Rent Review

RandyMarsh

Free Member
May 1, 2023
63
1
27
I am nearly halfway through a ten year lease on my shop and it's time for the rent review. The landlord has invited me to a meeting to discuss/negotiate the new rent level and I suspect they will want a substantial rise. The lease says that the new rent should be the maximum amount the premises could earn if they were in good condition etc. If we can't agree then it goes to a rent assessor. When the lease started in October 2020 we were in Covidy times when rents might have been lower but the street we are on was well occupied with fairly upmarket businesses and shops the size of mine were hard to find. Now, many of the shops are empty and the brand name shops (Boots, Wilko) have gone and been replaced by Heron Foods etc. Business rate rebates have reduced so that would put a downward pressure on rent levels I would expect.

Looking at the premises that have come on the market I don't particularly detect much of rise in rental value. However there aren't any similar premises currently available to use for comparison and I don't have a record of the rent levels of recently offered properties.

The landlord has a fairly large portfolio of properties. They have been very good about doing repairs quickly when needed although there are long term issues (drainage and subsidence) that they aren't interested in addressing.

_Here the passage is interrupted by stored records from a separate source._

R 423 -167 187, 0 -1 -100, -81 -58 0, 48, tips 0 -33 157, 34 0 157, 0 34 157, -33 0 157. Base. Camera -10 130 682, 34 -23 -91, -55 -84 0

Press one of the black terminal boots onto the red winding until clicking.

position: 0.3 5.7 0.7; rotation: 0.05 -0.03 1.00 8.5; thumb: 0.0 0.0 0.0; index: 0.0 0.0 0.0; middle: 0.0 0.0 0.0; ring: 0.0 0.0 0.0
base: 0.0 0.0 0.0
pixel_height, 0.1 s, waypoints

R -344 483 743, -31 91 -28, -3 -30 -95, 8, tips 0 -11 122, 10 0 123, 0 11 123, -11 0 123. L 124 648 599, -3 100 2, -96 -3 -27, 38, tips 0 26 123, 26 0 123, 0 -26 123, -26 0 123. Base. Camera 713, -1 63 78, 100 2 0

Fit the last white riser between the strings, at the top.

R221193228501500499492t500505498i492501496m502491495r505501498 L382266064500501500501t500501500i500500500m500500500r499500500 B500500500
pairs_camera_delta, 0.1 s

Any advice on how I approach this meeting? I don't have evidence of current rent levels, only subjective opinions but I would like to put the case that the premises aren't worth more than they were 5 years ago. Obviously cost of living inflation has been high over the last few years but that isn't necessarily reflected in commercial rent levels. Does anyone publish an index of commercial rent levels for different regions? Is it worth going for the rent assessment or is that likely to add more cost and come back with a higher figure than I can negotiate?

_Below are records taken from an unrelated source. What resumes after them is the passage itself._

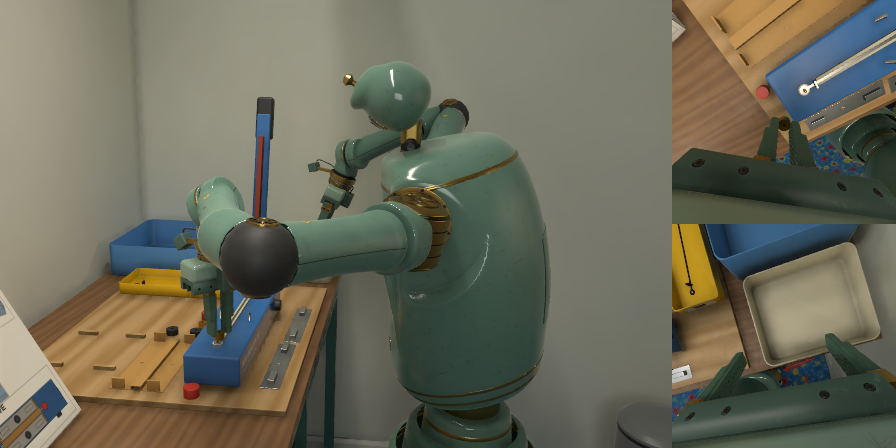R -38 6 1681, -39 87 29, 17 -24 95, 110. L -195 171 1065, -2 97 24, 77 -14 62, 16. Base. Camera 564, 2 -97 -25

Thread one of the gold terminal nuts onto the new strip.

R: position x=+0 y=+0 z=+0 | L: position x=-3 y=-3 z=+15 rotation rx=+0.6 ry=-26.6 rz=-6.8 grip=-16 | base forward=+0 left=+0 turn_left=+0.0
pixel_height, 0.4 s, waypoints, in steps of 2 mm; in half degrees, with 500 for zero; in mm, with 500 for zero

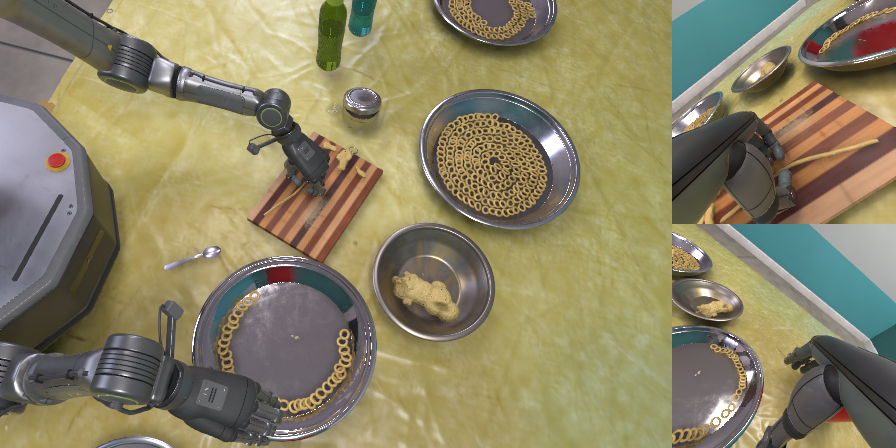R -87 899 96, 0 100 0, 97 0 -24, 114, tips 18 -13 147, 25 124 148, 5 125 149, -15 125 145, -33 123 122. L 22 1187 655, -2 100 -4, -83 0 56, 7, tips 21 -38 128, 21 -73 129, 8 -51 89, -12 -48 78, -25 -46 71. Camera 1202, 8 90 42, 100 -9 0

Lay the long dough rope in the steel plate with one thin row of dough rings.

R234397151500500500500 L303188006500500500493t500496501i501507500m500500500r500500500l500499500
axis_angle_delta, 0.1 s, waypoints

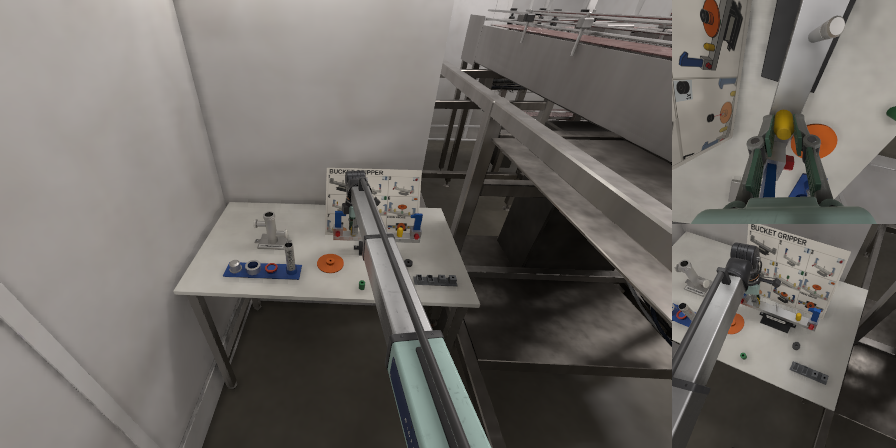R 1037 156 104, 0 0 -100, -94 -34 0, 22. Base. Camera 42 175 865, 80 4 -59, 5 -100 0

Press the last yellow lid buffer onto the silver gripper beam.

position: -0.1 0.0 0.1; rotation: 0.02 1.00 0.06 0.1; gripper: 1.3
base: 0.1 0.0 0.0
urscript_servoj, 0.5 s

Thank you for any advice you can offer.
 

Chris Ashdown

Free Member
  • Dec 7, 2003
    13,379
    3,001
    Norfolk
    I am nearly halfway through a ten year lease on my shop and it's time for the rent review. The landlord has invited me to a meeting to discuss/negotiate the new rent level and I suspect they will want a substantial rise. The lease says that the new rent should be the maximum amount the premises could earn if they were in good condition etc. If we can't agree then it goes to a rent assessor. When the lease started in October 2020 we were in Covidy times when rents might have been lower but the street we are on was well occupied with fairly upmarket businesses and shops the size of mine were hard to find. Now, many of the shops are empty and the brand name shops (Boots, Wilko) have gone and been replaced by Heron Foods etc. Business rate rebates have reduced so that would put a downward pressure on rent levels I would expect.

    Looking at the premises that have come on the market I don't particularly detect much of rise in rental value. However there aren't any similar premises currently available to use for comparison and I don't have a record of the rent levels of recently offered properties.

    The landlord has a fairly large portfolio of properties. They have been very good about doing repairs quickly when needed although there are long term issues (drainage and subsidence) that they aren't interested in addressing.

    Any advice on how I approach this meeting? I don't have evidence of current rent levels, only subjective opinions but I would like to put the case that the premises aren't worth more than they were 5 years ago. Obviously cost of living inflation has been high over the last few years but that isn't necessarily reflected in commercial rent levels. Does anyone publish an index of commercial rent levels for different regions? Is it worth going for the rent assessment or is that likely to add more cost and come back with a higher figure than I can negotiate?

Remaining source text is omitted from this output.